FDA reviewers determined that the “reprocessing” instructions provided by the manufacturer were inadequate, and that even if the recommended steps were followed to clean the ERCP endoscopes, flaws in the design may allow them to become easily contaminated.

Olympus has also announced that the FDA approved a new version of the same duodenoscope, with the new forceps elevator mechanism. Those scopes are not affected by the recall. The company has also updated the existing Operation and Reprocessing Manual, which will contain new reprocessing instructions.

Olympus has asked healthcare facilities to inspect their inventories and identify any duodenoscopes affected by the recall. The company will contact those facilities and make arrangements for the return of the scopes for the elevator tip replacement. It also calls for healthcare facilities to make sure necessary staff are trained and proficient on the new cleaning instructions.

Duodenoscope Infection Concerns

Earlier this month a report by the staff of Senator Patty Murray, ranking member of the U.S. Senate’s health, Education, Labor and Pensions Committee, found that infection outbreaks linked to duodenoscopes were occurring in the U.S. and Europe since 2013 and 2014, suggesting that the FDA has lagged in responding to the problems. The report found that the FDA’s current monitoring system for medical devices was not up to the task of identifying problems and protecting patient safety.

According to the report, between 2012 and Spring of 2015, closed-channel duodenoscopes were linked to 25 different antibiotic-resistant infection outbreaks worldwide, which sickened at least 250 patients.

The study also found that Olympus, one of three medical device manufacturers that make duodenoscopes, had seen two independent lab reports by early 2013 warning that closed-channel duodenoscope models could spread bacterial infections even after cleaning. However, the report found that Olympus kept that information from FDA regulators, hospitals and patients.

In May of 2015, an FDA advisory committee determined that the devices “do not provide a reasonable assurance of safety and effectiveness” due to the difficulty cleaning them. The panel said that manual cleaning is still important and needs to continue, but also recommended that the FDA reclassify duodenoscopes from semi-critical medical devices to critical medical devices and said reprocessing needs to be taken from “high level disinfection” processes to full sterilization.

Despite the concerns, the panel also determined that the benefits provided by ERCP procedures still outweigh the risks associated with the use of duodenoscopes. They called on the FDA to develop a guide of best practices to make sure that manufacturer instructions are followed, in addition to the need for better instructions overall.

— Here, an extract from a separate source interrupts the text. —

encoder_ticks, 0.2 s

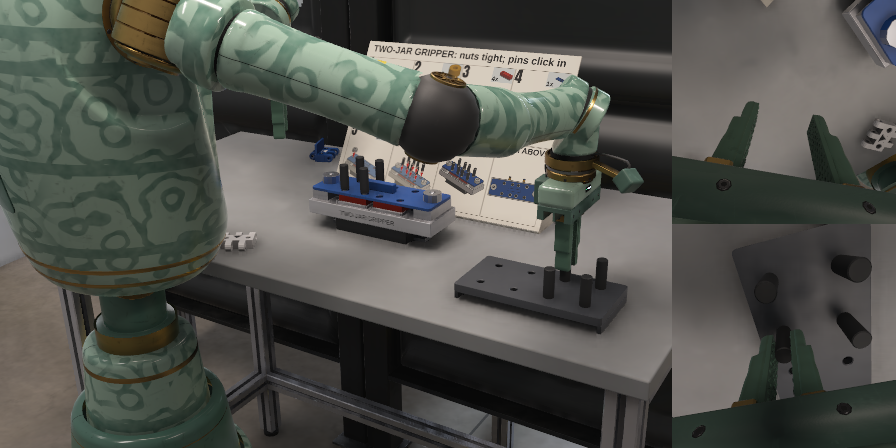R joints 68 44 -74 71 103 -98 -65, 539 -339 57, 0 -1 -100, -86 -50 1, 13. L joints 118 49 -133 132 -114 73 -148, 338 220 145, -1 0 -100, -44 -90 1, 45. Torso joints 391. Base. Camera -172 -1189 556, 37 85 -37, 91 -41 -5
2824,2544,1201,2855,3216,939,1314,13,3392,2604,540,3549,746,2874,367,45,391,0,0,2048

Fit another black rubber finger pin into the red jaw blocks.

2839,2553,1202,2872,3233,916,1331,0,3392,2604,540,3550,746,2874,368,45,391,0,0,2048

The FDA issued a safety communication expanding cleaning instructions for duodenoscopes used in ERCP procedures in August 2015.

Several duodenoscope infection lawsuits have already been filed  against Olympus over the infections linked to the UCLA outbreak, and it is possible that FujiFilm will face similar cases. The complaints allege that design problems that make the scopes especially difficult to clean, placing patients at higher risk of contracting illness.